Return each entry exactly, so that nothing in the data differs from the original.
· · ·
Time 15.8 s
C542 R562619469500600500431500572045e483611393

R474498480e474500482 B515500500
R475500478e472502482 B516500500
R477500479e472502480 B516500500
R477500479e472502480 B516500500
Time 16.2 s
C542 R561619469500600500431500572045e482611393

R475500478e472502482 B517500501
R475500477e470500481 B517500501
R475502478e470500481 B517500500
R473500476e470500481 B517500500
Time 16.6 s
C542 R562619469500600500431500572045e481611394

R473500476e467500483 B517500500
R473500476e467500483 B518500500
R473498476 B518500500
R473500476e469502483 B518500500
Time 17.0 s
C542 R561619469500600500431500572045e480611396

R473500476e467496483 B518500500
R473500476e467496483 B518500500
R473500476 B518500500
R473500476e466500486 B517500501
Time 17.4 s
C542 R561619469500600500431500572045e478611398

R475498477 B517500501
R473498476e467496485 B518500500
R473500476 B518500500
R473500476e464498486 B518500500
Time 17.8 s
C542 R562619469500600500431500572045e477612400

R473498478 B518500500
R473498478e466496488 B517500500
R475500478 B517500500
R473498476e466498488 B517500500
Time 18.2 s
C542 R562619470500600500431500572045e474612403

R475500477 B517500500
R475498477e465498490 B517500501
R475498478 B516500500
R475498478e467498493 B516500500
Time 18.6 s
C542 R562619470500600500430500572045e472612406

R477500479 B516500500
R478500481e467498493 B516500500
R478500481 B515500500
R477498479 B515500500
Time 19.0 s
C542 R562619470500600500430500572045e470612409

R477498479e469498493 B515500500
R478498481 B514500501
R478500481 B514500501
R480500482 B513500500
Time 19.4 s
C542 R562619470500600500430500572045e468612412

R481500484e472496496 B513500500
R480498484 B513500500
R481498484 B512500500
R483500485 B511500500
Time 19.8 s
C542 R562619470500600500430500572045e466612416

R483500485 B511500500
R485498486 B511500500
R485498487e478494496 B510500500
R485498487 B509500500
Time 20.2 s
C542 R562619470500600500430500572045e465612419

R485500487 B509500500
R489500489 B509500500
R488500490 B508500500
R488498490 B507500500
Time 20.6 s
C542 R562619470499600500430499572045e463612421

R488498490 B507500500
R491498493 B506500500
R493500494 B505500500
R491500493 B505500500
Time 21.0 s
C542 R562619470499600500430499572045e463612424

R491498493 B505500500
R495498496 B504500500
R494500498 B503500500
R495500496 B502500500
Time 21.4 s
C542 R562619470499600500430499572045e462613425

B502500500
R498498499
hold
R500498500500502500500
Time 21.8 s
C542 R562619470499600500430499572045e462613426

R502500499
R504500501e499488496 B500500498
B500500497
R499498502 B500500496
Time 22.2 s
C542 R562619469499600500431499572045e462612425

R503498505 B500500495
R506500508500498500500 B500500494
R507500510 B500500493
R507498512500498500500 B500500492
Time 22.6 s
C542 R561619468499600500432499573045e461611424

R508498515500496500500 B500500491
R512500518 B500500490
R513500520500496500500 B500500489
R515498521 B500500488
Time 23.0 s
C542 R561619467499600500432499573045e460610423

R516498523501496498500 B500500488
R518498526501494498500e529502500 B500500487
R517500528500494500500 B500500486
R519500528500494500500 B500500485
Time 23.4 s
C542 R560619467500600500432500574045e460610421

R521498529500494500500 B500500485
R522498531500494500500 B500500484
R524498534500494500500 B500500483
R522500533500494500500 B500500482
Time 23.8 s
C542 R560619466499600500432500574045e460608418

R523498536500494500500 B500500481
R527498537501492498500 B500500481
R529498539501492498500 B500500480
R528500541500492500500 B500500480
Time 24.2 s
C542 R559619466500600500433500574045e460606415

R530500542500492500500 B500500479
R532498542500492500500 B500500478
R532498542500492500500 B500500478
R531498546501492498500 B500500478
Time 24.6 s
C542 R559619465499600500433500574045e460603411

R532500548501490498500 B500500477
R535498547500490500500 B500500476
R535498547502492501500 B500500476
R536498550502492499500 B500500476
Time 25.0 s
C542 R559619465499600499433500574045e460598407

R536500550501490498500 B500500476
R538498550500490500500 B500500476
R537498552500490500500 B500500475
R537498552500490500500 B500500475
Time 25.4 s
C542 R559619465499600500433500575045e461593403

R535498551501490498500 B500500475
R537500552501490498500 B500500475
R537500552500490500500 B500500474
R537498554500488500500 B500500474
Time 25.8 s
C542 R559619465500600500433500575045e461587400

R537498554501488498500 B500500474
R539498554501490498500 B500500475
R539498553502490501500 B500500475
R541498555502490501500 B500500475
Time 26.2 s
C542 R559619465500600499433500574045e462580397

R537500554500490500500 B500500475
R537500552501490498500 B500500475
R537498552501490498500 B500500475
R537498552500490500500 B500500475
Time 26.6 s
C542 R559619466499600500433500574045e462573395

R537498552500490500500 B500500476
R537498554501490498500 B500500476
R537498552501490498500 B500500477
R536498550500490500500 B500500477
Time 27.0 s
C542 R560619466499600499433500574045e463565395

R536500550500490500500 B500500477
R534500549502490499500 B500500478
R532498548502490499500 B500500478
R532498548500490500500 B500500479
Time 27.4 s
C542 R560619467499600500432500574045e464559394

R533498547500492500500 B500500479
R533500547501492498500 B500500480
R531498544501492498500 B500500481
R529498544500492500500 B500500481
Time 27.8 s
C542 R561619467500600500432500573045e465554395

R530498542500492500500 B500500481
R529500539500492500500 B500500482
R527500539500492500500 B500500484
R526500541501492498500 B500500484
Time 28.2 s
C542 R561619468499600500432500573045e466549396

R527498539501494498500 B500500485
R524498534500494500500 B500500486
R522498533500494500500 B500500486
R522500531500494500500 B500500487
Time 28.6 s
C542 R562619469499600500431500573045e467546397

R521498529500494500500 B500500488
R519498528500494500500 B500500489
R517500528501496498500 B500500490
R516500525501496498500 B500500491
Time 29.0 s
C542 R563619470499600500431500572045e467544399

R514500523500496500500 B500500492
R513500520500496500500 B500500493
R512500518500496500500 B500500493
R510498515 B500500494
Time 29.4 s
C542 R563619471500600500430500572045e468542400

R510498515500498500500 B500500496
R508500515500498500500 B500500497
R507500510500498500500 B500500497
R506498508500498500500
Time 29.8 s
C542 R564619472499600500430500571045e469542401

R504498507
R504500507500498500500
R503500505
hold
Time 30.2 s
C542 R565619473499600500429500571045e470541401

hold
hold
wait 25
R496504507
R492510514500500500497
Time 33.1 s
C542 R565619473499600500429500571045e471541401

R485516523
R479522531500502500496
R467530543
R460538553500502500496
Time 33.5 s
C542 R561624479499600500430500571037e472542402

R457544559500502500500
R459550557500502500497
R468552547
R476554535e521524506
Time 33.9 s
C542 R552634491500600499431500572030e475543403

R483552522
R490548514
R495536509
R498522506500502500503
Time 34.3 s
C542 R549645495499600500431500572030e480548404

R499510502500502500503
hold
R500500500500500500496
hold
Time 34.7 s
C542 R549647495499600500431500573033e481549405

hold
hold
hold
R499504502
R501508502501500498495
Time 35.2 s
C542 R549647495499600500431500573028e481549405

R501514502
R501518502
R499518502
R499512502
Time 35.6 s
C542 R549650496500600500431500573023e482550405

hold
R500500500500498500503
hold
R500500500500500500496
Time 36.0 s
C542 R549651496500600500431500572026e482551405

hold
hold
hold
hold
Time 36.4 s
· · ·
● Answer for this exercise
Time 15.8 s
C542 R562619469500600500431500572045e483611393

R474498480e474500482 B515500500
R475500478e472502482 B516500500
R477500479e472502480 B516500500
R477500479e472502480 B516500500
Time 16.2 s
C542 R561619469500600500431500572045e482611393

R475500478e472502482 B517500501
R475500477e470500481 B517500501
R475502478e470500481 B517500500
R473500476e470500481 B517500500
Time 16.6 s
C542 R562619469500600500431500572045e481611394

R473500476e467500483 B517500500
R473500476e467500483 B518500500
R473498476 B518500500
R473500476e469502483 B518500500
Time 17.0 s
C542 R561619469500600500431500572045e480611396

R473500476e467496483 B518500500
R473500476e467496483 B518500500
R473500476 B518500500
R473500476e466500486 B517500501
Time 17.4 s
C542 R561619469500600500431500572045e478611398

R475498477 B517500501
R473498476e467496485 B518500500
R473500476 B518500500
R473500476e464498486 B518500500
Time 17.8 s
C542 R562619469500600500431500572045e477612400

R473498478 B518500500
R473498478e466496488 B517500500
R475500478 B517500500
R473498476e466498488 B517500500
Time 18.2 s
C542 R562619470500600500431500572045e474612403

R475500477 B517500500
R475498477e465498490 B517500501
R475498478 B516500500
R475498478e467498493 B516500500
Time 18.6 s
C542 R562619470500600500430500572045e472612406

R477500479 B516500500
R478500481e467498493 B516500500
R478500481 B515500500
R477498479 B515500500
Time 19.0 s
C542 R562619470500600500430500572045e470612409

R477498479e469498493 B515500500
R478498481 B514500501
R478500481 B514500501
R480500482 B513500500
Time 19.4 s
C542 R562619470500600500430500572045e468612412

R481500484e472496496 B513500500
R480498484 B513500500
R481498484 B512500500
R483500485 B511500500
Time 19.8 s
C542 R562619470500600500430500572045e466612416

R483500485 B511500500
R485498486 B511500500
R485498487e478494496 B510500500
R485498487 B509500500
Time 20.2 s
C542 R562619470500600500430500572045e465612419

R485500487 B509500500
R489500489 B509500500
R488500490 B508500500
R488498490 B507500500
Time 20.6 s
C542 R562619470499600500430499572045e463612421

R488498490 B507500500
R491498493 B506500500
R493500494 B505500500
R491500493 B505500500
Time 21.0 s
C542 R562619470499600500430499572045e463612424

R491498493 B505500500
R495498496 B504500500
R494500498 B503500500
R495500496 B502500500
Time 21.4 s
C542 R562619470499600500430499572045e462613425

B502500500
R498498499
hold
R500498500500502500500
Time 21.8 s
C542 R562619470499600500430499572045e462613426

R502500499
R504500501e499488496 B500500498
B500500497
R499498502 B500500496
Time 22.2 s
C542 R562619469499600500431499572045e462612425

R503498505 B500500495
R506500508500498500500 B500500494
R507500510 B500500493
R507498512500498500500 B500500492
Time 22.6 s
C542 R561619468499600500432499573045e461611424

R508498515500496500500 B500500491
R512500518 B500500490
R513500520500496500500 B500500489
R515498521 B500500488
Time 23.0 s
C542 R561619467499600500432499573045e460610423

R516498523501496498500 B500500488
R518498526501494498500e529502500 B500500487
R517500528500494500500 B500500486
R519500528500494500500 B500500485
Time 23.4 s
C542 R560619467500600500432500574045e460610421

R521498529500494500500 B500500485
R522498531500494500500 B500500484
R524498534500494500500 B500500483
R522500533500494500500 B500500482
Time 23.8 s
C542 R560619466499600500432500574045e460608418

R523498536500494500500 B500500481
R527498537501492498500 B500500481
R529498539501492498500 B500500480
R528500541500492500500 B500500480
Time 24.2 s
C542 R559619466500600500433500574045e460606415

R530500542500492500500 B500500479
R532498542500492500500 B500500478
R532498542500492500500 B500500478
R531498546501492498500 B500500478
Time 24.6 s
C542 R559619465499600500433500574045e460603411

R532500548501490498500 B500500477
R535498547500490500500 B500500476
R535498547502492501500 B500500476
R536498550502492499500 B500500476
Time 25.0 s
C542 R559619465499600499433500574045e460598407

R536500550501490498500 B500500476
R538498550500490500500 B500500476
R537498552500490500500 B500500475
R537498552500490500500 B500500475
Time 25.4 s
C542 R559619465499600500433500575045e461593403

R535498551501490498500 B500500475
R537500552501490498500 B500500475
R537500552500490500500 B500500474
R537498554500488500500 B500500474
Time 25.8 s
C542 R559619465500600500433500575045e461587400

R537498554501488498500 B500500474
R539498554501490498500 B500500475
R539498553502490501500 B500500475
R541498555502490501500 B500500475
Time 26.2 s
C542 R559619465500600499433500574045e462580397

R537500554500490500500 B500500475
R537500552501490498500 B500500475
R537498552501490498500 B500500475
R537498552500490500500 B500500475
Time 26.6 s
C542 R559619466499600500433500574045e462573395

R537498552500490500500 B500500476
R537498554501490498500 B500500476
R537498552501490498500 B500500477
R536498550500490500500 B500500477
Time 27.0 s
C542 R560619466499600499433500574045e463565395

R536500550500490500500 B500500477
R534500549502490499500 B500500478
R532498548502490499500 B500500478
R532498548500490500500 B500500479
Time 27.4 s
C542 R560619467499600500432500574045e464559394

R533498547500492500500 B500500479
R533500547501492498500 B500500480
R531498544501492498500 B500500481
R529498544500492500500 B500500481
Time 27.8 s
C542 R561619467500600500432500573045e465554395

R530498542500492500500 B500500481
R529500539500492500500 B500500482
R527500539500492500500 B500500484
R526500541501492498500 B500500484
Time 28.2 s
C542 R561619468499600500432500573045e466549396

R527498539501494498500 B500500485
R524498534500494500500 B500500486
R522498533500494500500 B500500486
R522500531500494500500 B500500487
Time 28.6 s
C542 R562619469499600500431500573045e467546397

R521498529500494500500 B500500488
R519498528500494500500 B500500489
R517500528501496498500 B500500490
R516500525501496498500 B500500491
Time 29.0 s
C542 R563619470499600500431500572045e467544399

R514500523500496500500 B500500492
R513500520500496500500 B500500493
R512500518500496500500 B500500493
R510498515 B500500494
Time 29.4 s
C542 R563619471500600500430500572045e468542400

R510498515500498500500 B500500496
R508500515500498500500 B500500497
R507500510500498500500 B500500497
R506498508500498500500
Time 29.8 s
C542 R564619472499600500430500571045e469542401

R504498507
R504500507500498500500
R503500505
hold
Time 30.2 s
C542 R565619473499600500429500571045e470541401

hold
hold
wait 25
R496504507
R492510514500500500497
Time 33.1 s
C542 R565619473499600500429500571045e471541401

R485516523
R479522531500502500496
R467530543
R460538553500502500496
Time 33.5 s
C542 R561624479499600500430500571037e472542402

R457544559500502500500
R459550557500502500497
R468552547
R476554535e521524506
Time 33.9 s
C542 R552634491500600499431500572030e475543403

R483552522
R490548514
R495536509
R498522506500502500503
Time 34.3 s
C542 R549645495499600500431500572030e480548404

R499510502500502500503
hold
R500500500500500500496
hold
Time 34.7 s
C542 R549647495499600500431500573033e481549405

hold
hold
hold
R499504502
R501508502501500498495
Time 35.2 s
C542 R549647495499600500431500573028e481549405

R501514502
R501518502
R499518502
R499512502
Time 35.6 s
C542 R549650496500600500431500573023e482550405

hold
R500500500500498500503
hold
R500500500500500500496
Time 36.0 s
C542 R549651496500600500431500572026e482551405

hold
hold
hold
hold
Time 36.4 s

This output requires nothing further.